Memorandum from the Government
1. The Government welcomes the Committee's
interest in Carbon Capture and Storage Technology. We are pleased
to provide the Committee with copies of the reports we have undertaken
over the last three years investigating this topic and look forward
to appearing before the Committee in due course.
OF UK GOVERNMENT
2. Government's responsibility for Carbon
Capture and Storage (CCS) Technologies rests with the Minister
for Energy in the DTI with the Energy Group taking overall responsibility
for the development of Government policy to stimulate the Research,
Development and Demonstration of these technologies so that they
can eventually be brought to market by industry. The Office of
Science and Technology (OST) allocates Science Budget funding
to the Research Councils
who are responsible for decisions on the scientific merits of
specific investments in basic, strategic and applied research
in universities and Research Council institutes including those
into CCS which leads eventually through to industrial R&D.
DEFRA also has an interest in these technologies from the point
of view of their potential to reduce carbon emissions both here
and elsewhere in the world from the use of fossil fuels.
3. Over the last three years we have undertaken
a number of studies into the feasibility of CCS. These have resulted
in three reports being published which are available on the DTI's
website. These reports were:
Review of the Feasibility of Carbon
Dioxide Capture and Storage in the UK (published September 2003),
Implementing a Demonstration of Enhanced
Oil Recovery Using CO2 in the North Sea (Published
May 2004), and
Carbon Abatement Technologies Strategy
for Fossil Fuel Use (published June 2005).

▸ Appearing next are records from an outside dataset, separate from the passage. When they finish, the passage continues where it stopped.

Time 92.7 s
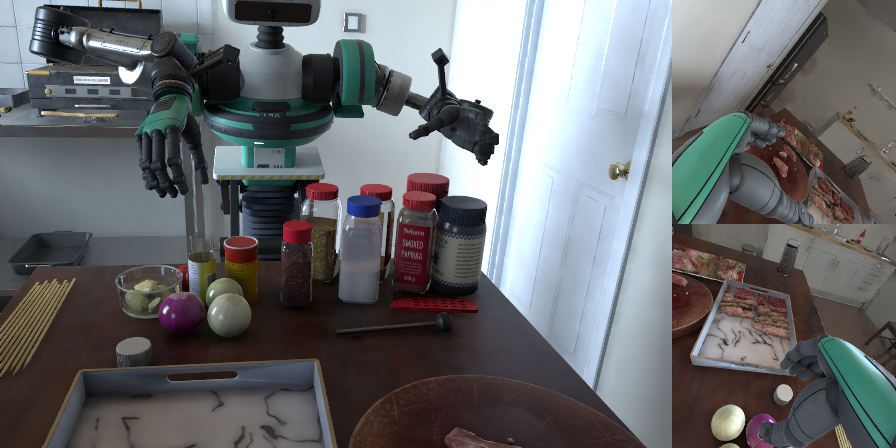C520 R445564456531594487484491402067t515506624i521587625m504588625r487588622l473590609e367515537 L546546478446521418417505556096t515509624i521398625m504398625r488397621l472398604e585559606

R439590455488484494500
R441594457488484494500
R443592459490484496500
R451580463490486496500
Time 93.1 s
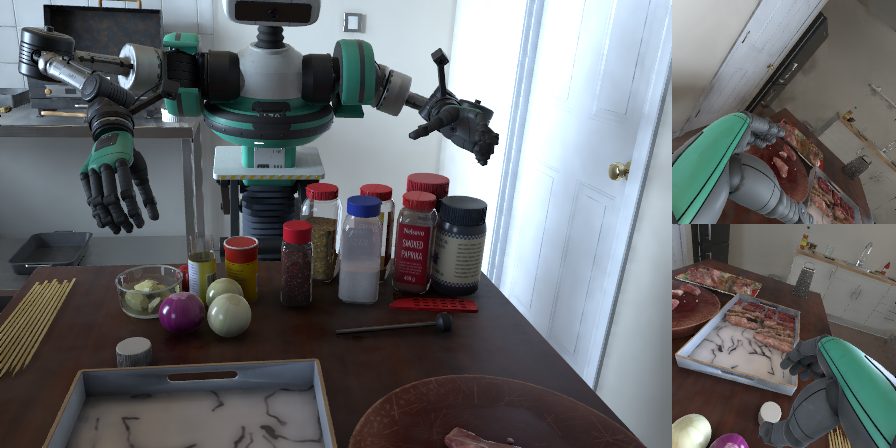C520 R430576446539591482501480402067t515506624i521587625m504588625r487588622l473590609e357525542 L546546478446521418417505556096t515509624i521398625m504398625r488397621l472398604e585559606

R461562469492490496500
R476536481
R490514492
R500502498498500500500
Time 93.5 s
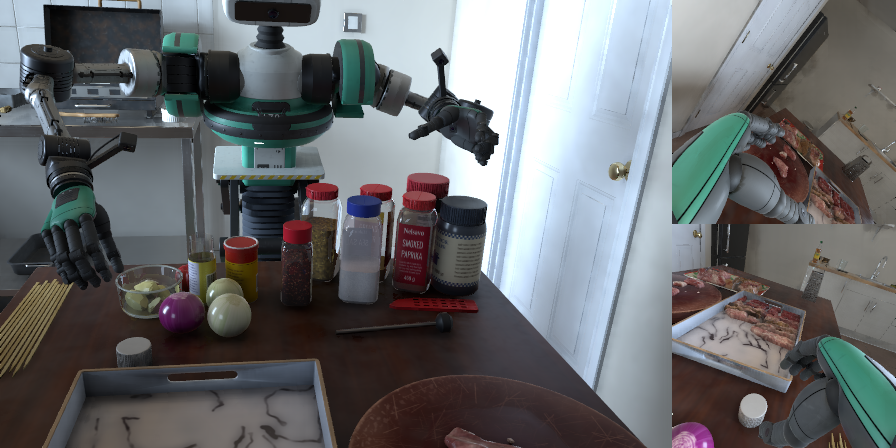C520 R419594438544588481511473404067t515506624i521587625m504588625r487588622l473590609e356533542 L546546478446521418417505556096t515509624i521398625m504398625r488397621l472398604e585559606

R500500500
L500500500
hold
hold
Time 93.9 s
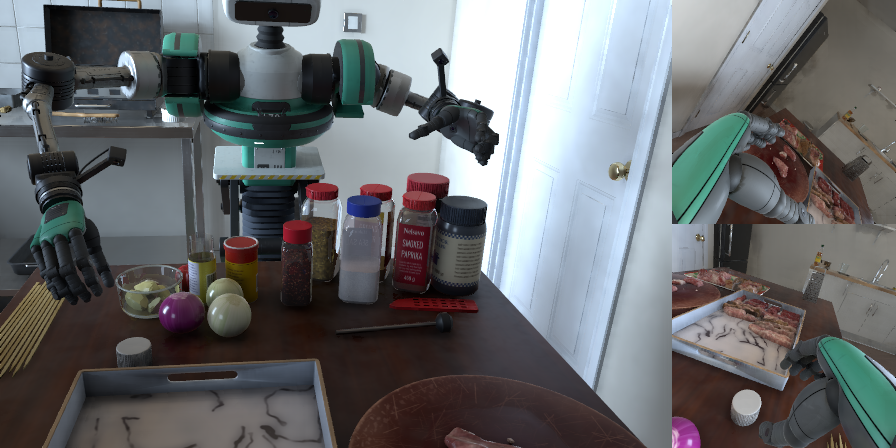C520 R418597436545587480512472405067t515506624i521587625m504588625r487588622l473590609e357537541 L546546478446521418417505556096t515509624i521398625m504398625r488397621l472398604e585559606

All were developed in consultation with industry,
academia and the NGOs. The third report, the Carbon Abatement
Technology (CAT) Strategy for Fossil Fuel Use, drew on the work
of the first two studies and from a Consultation exercise undertaken
during 2004. The Advisory Committee for Carbon Abatement Technologies
(ACCAT), a Nolan body comprising of industry and academic experts
as well as representatives from DEFRA and the Treasury, oversaw
the development work of the CAT Strategy (a list of ACCAT membership
is at annex A). To obtain expert advice for the production of
the other reports special ad hoc advisory groups were established.

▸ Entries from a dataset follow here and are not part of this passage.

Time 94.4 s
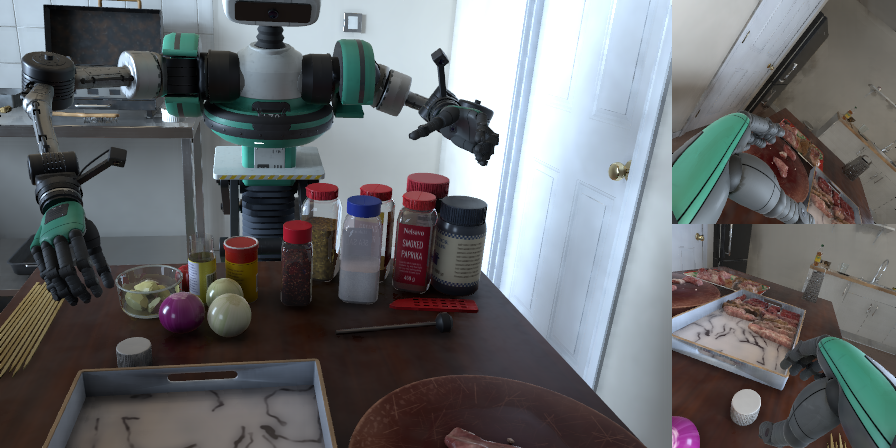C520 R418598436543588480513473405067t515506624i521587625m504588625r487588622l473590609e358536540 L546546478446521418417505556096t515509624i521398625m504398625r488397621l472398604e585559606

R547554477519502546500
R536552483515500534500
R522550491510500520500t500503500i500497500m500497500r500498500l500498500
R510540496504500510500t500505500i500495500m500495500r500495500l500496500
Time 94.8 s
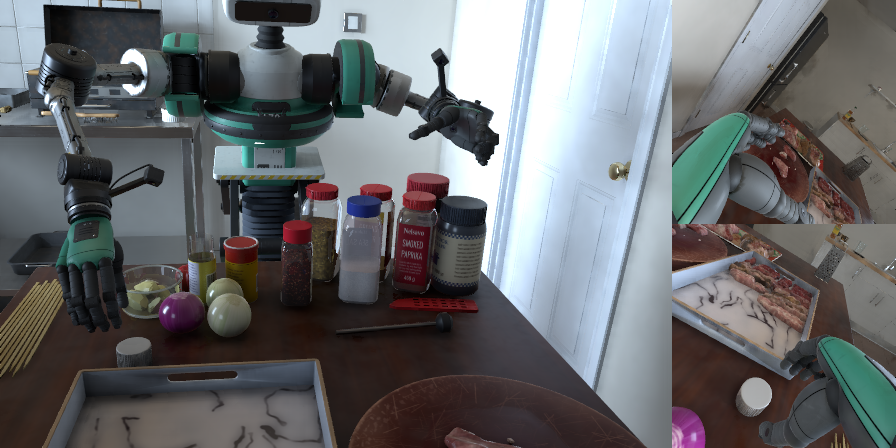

4. The "Review of the Feasibility
of Carbon Dioxide Capture and Storage in the UK" was
backed up with a number of studies into various aspects of CCS.
The output from these studies can be found at: http://www.dti.gov.uk/energy/coal/cfft/co2capture/index.shtml.
The Report concluded that fossil fuels will continue to be a major
source of energy for both the UK and the rest of the world for
decades to come and that a means for radically reducing the carbon
emissions from their use will be needed if the UK is to meet its
target of a 60% reduction in emissions by 2050. CCS offered a
way to make radical cuts in these emissions. The report's key
The UK has substantial geological
storage capacity for CO2 in its sector of the North
Sea with depleted oil and gas wells and also deep saline aquifers.
There are also opportunities for
Enhanced Oil Recovery (EOR) using CO2 in the North
Sea fields although the costs at the time made this uneconomic.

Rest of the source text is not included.